Thursday, December 3, 2009

21 weeks and counting Baby!

Most of you know that I have had a tear in my placenta that started hemmorraging very badly and that I have been on bedrest for months now. (Very rough with 4 kids.) We have been told that there was a large possibility that we wouldn't be able to get far enough along to actually bring home a baby before the baby would lose the blood suppy and pass away. Also that there was a very large danger of me internally bleeding to death due to the size and severity of my hemmorage. That has been the largest reason for such strict restrictions. My doctor has been amazed that the baby has never seemed to be effected by the tear. (He has had patients w/ tears much smaller than mine already have their baby pass away.) That was a few months ago. We have recently had some very sacred experiences that once again confirmed and added to some other sacred experiences regarding this pregnancy and baby before I was pregnant and during the early stages. My doctor has told me that a tear this big doesn't heal. May I add...doesn't heal without a miracle or the power of Heavenly Father.

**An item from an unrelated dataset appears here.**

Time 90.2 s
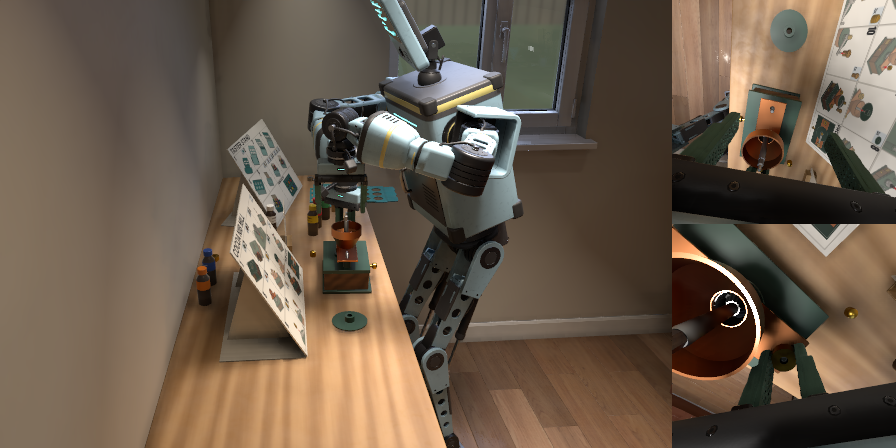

A few weeks ago my Bishop showed up at our house very late one evening. He said he felt impressed that I needed a blessing that day. In my powerful blessing he promised me that my baby and myself would heal fully and "be made whole." The power of his words at the time struck me to the core. How truly inspired he was. From the very next day on, I have felt an amazing change physically and emotionally...for the better. My months of intense pain left that day and have never returned. Not to say I don't still have rough days, but nothing like before. Today at our ultrasound the u/s tech couldn't even find a hint of a tear, let alone a large tear or hemmorage...no residual internal bleeding either ( which we were told wouldn't go away once progressed to the point we were.) Everything with the baby looks perfect! I just laid on the u/s table and cried. The tender mercies and blessings we have experienced are just beyond explanation for me. I love my Heavenly Father so deeply and feel once again so indebted to Him.